Apart from the AG count and perhaps tuning the sunit/swidth to match
the RAID0 part of the equation, I wouldn't touch a thing unless you
know that there's a problem that needs fixing and you know exactly
what knob will fix the problem you have...

Cheers,

Dave.
-- 
Dave Chinner
david@fromorbit.com

_______________________________________________
xfs mailing list
xfs@oss.sgi.com
http://oss.sgi.com/mailman/listinfo/xfs

^ permalink raw reply	[flat|nested] 5+ messages in thread

* Re: Seeking XFS tuning advice for PostgreSQL on SATA SSDs/Linux-md
  2014-04-15 21:34 ` Dave Chinner
@ 2014-04-16  8:21   ` Johannes Truschnigg
  2014-04-16  9:31     ` Dave Chinner
  2014-04-16 23:31     ` Stan Hoeppner
  0 siblings, 2 replies; 5+ messages in thread
From: Johannes Truschnigg @ 2014-04-16  8:21 UTC (permalink / raw)
  To: Dave Chinner; +Cc: xfs

Hi Dave,

On 04/15/2014 11:34 PM, Dave Chinner wrote:
> On Tue, Apr 15, 2014 at 02:23:07PM +0200, Johannes Truschnigg wrote:
>> Hi list,
>> [...]
>> o Intel C606-based Dual 4-Port SATA/SAS HBA (PCIID 8086:1d68)
>
> How much write cache does this have?

It's a plain HBA; it doesn't have write cache (or a BBU) of its own.

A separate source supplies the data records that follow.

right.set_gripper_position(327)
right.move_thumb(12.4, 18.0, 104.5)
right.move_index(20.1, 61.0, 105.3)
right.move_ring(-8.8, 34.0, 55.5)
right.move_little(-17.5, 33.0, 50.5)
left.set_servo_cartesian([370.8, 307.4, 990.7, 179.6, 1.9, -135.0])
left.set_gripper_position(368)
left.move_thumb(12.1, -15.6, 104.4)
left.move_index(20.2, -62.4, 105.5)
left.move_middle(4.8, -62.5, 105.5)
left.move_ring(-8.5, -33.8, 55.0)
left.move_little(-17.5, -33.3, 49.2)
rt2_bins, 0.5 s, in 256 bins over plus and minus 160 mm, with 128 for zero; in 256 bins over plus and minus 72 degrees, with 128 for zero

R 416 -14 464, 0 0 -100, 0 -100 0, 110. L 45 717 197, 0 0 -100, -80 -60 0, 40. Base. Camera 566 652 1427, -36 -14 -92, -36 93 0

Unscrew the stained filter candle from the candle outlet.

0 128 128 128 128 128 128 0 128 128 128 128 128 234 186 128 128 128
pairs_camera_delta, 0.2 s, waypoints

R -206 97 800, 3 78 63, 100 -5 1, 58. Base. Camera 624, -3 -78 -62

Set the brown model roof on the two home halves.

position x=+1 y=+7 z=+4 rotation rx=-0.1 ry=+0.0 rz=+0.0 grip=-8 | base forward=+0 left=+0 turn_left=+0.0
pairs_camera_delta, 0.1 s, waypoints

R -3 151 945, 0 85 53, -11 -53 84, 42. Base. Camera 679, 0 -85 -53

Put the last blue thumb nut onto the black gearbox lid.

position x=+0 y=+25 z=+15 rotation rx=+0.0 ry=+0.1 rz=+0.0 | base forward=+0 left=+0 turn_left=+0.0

>> o 6x Samsung 830 SSD with 512GB each, 25% reserved for HPA
>
> 830? That's the previous generation of drives - do you mean 840?

No, I really mean 830 - we've tested 840 EVO as well, and they performed 
quite well, too, however from what I've seen on the web the longevity of 
Samsung's TLC flash choice in 840 disks isn't as promising as those of 
the 830s MLC variant. We might be switching over to 840 EVO or one of 
their successors once the 830s wear out, or we need to expand capacity, 
but we do have a number of 830s in stock that we'll use first.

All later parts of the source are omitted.